Wash the potatoes thoroughly and cook in plenty of boiling water for about 20 minutes. In the meantime wash, clean and slice the tomatoes. Peel 2 onions and cut into rings.
For the vinaigrette, mix vinegar, salt, pepper and sugar, then fold in 3 tablespoons of oil. Place the tomatoes and onion rings in a bowl and fold in the vinaigrette. Peel the remaining onion and chop finely.
Clean and clean the mushrooms and cut them into slices. Wash the meat, dab dry. Drain potatoes, quench, drain and peel. Press warm potatoes through a potato press.
Add flour and eggs, knead briefly and season with salt, pepper and nutmeg. Form rolls (approx. 1.5 cm Ø) from the dough, cut into small pieces and form into balls with floured hands.
Press flat with a fork. Bring plenty of salted water to the boil in a large saucepan. Cook the gnocchi in lightly simmering salt water in 2-3 portions. Remove the finished gnocchi with a skimmer and drain well.

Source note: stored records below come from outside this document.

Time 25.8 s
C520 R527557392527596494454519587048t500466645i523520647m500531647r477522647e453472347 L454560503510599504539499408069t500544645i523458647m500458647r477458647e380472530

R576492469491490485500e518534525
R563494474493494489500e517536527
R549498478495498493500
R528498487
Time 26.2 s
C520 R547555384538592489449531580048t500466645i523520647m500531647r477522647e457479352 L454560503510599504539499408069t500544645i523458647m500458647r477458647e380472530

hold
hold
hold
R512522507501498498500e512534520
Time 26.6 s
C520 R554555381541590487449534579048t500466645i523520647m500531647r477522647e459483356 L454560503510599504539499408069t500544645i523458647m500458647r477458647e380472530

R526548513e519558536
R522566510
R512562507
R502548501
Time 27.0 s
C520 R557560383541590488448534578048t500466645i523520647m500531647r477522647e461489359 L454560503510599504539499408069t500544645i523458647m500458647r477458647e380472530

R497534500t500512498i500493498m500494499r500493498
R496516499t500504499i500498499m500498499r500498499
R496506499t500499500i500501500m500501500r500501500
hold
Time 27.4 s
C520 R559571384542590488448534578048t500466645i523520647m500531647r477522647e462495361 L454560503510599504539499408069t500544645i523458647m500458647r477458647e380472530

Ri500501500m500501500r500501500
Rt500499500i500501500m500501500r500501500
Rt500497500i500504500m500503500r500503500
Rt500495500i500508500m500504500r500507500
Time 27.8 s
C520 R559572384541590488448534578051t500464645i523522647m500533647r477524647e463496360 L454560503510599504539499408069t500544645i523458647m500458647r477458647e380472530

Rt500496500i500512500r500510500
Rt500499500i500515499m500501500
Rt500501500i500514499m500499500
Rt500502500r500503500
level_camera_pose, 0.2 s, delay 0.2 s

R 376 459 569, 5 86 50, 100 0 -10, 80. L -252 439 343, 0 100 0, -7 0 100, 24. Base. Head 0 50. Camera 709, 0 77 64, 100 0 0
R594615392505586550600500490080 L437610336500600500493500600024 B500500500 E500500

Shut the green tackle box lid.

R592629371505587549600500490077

Keep the gnocchi warm. Season meat with salt and pepper. Heat 2 tablespoons of oil in a large frying pan. Fry the meat for about 5 minutes, turning it over, remove it and keep it warm. Sauté diced onions in hot frying fat until translucent.
Add the mushrooms and fry for about 4 minutes. Season with salt and pepper. Add 250 ml water, stir in sauce powder, bring to the boil and simmer for about 1 minute. Wash the parsley and chop it, except for something to garnish.
Arrange meat, mushroom sauce, gnocchi and tomato salad on plates. Sprinkle with parsley and garnish.